Last year, the Federal Reserve responded to rising inflation with aggressive rate hikes, causing stocks to plummet. As a result, the earnings yield on the S&P 500 surged to 5.8% in mid-October, coinciding with bear market lows. However, with corporate earnings on the decline and the index up over 20% from its lows, the earnings yield has since dwindled to around 4.7%.

Meanwhile, the Fed has continued to raise rates, driving up yields across the Treasury curve. This has made cash-like holdings, such as three-month bills yielding close to 5.5%, competitive with the stock market for the first time in a generation. As a result, money market funds have seen record inflows of $925 billion this year, surpassing the previous record set in 2020.
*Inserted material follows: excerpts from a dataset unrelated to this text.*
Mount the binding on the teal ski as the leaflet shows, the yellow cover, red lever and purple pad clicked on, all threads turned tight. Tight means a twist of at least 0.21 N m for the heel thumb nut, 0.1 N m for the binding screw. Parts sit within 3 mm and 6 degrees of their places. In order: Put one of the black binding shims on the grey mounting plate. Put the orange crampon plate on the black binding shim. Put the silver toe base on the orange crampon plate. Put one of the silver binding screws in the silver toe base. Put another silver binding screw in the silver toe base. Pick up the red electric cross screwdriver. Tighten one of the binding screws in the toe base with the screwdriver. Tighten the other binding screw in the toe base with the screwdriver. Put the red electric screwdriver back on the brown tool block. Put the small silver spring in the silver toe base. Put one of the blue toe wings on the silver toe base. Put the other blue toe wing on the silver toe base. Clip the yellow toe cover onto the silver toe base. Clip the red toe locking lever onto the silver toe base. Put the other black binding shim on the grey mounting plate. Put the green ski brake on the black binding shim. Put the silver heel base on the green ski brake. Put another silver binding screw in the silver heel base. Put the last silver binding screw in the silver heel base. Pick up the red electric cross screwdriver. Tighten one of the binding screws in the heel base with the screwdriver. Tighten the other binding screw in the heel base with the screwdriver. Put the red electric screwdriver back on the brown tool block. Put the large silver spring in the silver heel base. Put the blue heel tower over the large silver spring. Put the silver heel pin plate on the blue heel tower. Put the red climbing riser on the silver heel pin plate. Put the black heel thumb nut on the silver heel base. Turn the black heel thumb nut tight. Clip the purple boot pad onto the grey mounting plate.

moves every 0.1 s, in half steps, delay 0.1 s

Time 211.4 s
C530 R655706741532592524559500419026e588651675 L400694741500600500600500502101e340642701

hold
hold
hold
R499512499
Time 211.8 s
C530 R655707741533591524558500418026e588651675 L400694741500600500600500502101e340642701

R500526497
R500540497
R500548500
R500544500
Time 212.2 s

The implications of this shift are already being felt in the market, as investors flock to higher-yielding assets without long-term obligations. This change in investment dynamics is a stark departure from the “There is No Alternative” mantra that has guided investors towards the stock market in recent years.

With money now flowing at the speed of social media, investors are facing a generational shift in investing dynamics. This new paradigm is likely to have far-reaching effects on the market, as investors navigate a landscape where cash is once again king.

As we move forward, it will be interesting to see how this trend plays out and how investors adapt to this new investing reality. With cash offering higher returns than the stock market, the investment calculus is changing for a generation of investors who have grown accustomed to ultra-low interest rates. Only time will tell how this shift will impact the market in the long run.